Overall, our results indicate that the mutants exhibited a stable radius of gyration throughout the simulation, providing strong evidence that the predicted and simulated structures closely resemble their potential real structures. The RMSD values of the three proteins were comparable, allowing us to conclude that the apo-state of GCase and its mutants shows good conformational stability. Minor variations observed are due to statistical fluctuations, which did not exceed 3 Å, further supporting the proteins' stable conformational behavior.

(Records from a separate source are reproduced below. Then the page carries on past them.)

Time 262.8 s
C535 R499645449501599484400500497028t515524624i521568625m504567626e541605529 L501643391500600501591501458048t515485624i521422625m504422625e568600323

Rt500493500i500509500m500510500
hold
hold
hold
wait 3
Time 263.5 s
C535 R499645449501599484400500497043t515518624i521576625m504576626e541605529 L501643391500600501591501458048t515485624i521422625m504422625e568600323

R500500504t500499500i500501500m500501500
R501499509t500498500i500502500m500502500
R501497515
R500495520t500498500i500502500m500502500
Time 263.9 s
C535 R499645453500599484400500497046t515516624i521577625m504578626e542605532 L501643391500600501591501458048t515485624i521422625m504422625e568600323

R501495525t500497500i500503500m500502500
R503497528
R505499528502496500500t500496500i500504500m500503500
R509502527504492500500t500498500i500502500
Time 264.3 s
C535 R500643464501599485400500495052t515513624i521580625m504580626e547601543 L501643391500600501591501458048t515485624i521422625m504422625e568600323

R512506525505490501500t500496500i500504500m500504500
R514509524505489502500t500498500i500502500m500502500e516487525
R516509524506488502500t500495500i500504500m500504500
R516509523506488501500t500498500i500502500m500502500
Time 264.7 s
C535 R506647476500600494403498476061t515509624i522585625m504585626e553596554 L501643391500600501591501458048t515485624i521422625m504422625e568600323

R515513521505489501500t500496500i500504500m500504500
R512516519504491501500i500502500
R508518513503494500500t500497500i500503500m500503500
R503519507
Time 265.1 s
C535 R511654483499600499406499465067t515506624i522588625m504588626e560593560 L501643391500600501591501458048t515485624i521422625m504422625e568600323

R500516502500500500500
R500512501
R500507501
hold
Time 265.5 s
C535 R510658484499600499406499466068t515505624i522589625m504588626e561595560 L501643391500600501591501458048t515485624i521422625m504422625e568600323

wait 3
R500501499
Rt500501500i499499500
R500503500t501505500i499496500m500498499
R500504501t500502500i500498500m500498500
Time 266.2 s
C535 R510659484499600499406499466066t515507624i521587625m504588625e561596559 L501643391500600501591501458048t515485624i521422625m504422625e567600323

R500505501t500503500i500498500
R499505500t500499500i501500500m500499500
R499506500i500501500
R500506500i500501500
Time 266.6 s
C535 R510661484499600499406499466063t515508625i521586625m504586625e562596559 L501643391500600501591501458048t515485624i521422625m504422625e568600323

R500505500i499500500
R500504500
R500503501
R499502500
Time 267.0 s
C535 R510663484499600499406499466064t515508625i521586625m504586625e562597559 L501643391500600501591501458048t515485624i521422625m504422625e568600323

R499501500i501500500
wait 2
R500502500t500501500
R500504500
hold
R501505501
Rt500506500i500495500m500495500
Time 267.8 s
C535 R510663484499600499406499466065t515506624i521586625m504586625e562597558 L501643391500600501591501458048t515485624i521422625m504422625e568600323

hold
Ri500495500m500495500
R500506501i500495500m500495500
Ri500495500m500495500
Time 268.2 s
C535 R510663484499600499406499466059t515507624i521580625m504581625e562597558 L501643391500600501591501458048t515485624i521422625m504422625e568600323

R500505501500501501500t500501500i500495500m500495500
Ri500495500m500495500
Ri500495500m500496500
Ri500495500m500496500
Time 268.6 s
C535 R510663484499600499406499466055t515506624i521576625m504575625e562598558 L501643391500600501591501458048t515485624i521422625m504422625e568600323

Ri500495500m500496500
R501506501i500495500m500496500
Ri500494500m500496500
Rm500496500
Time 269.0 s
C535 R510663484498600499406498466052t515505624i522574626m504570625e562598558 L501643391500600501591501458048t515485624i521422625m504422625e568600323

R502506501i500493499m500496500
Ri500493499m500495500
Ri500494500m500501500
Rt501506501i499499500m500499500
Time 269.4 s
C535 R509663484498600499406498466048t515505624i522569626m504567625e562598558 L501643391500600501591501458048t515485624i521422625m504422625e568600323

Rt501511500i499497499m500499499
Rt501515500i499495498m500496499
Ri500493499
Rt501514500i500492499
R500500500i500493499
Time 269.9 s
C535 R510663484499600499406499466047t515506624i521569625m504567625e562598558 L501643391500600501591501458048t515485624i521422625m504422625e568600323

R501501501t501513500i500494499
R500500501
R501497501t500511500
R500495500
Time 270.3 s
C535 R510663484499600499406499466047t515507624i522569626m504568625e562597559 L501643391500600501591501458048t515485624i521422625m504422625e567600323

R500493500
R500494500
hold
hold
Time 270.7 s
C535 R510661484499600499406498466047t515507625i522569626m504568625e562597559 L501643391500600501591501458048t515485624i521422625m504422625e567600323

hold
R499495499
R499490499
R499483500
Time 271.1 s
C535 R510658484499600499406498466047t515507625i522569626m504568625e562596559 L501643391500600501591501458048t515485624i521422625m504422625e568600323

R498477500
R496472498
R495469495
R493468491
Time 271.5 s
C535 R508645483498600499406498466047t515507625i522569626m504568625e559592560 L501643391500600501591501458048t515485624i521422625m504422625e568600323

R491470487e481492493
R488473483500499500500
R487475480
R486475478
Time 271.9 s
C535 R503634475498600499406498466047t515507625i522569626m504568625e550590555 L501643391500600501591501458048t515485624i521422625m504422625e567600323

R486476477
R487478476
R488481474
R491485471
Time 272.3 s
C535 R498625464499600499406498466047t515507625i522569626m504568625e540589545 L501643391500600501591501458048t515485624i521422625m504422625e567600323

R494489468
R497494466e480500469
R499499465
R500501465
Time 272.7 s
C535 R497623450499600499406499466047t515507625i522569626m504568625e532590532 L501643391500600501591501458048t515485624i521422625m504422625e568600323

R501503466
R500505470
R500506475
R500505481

In addition to demonstrating good stability, it also was observed that the average fluctuations of the residues were preserved regardless of the mutations. This suggests that the protein may retain its functionality even in the presence of these alterations. The movies show the conformational changes of GCaseWT and its mutants N19E and N19D. However, it is essential to conduct further experiments to validate these results. Performing experimental studies will confirm whether the enzyme and its mutants exhibit efficient binding affinity, supporting the hypothesis that the protein's functionality is not compromised by these mutations. This investigation is key for understanding the functional implications of the mutations and their potential impact on biotechnological and therapeutic applications.

REFERENCES

[1] Schaffer LV, Ideker T. Mapping the multiscale structure of biological systems. Cell Syst. 2021 Jun 16;12(6):622-635. doi: 10.1016/j.cels.2021.05.012. PMID: 34139169; PMCID: PMC8245186.

[2] Sinha S, Tam B, Wang SM. Applications of Molecular Dynamics Simulation in Protein Study. Membranes (Basel). 2022 Aug 29;12(9):844. doi: 10.3390/membranes12090844. PMID: 36135863; PMCID: PMC9505860.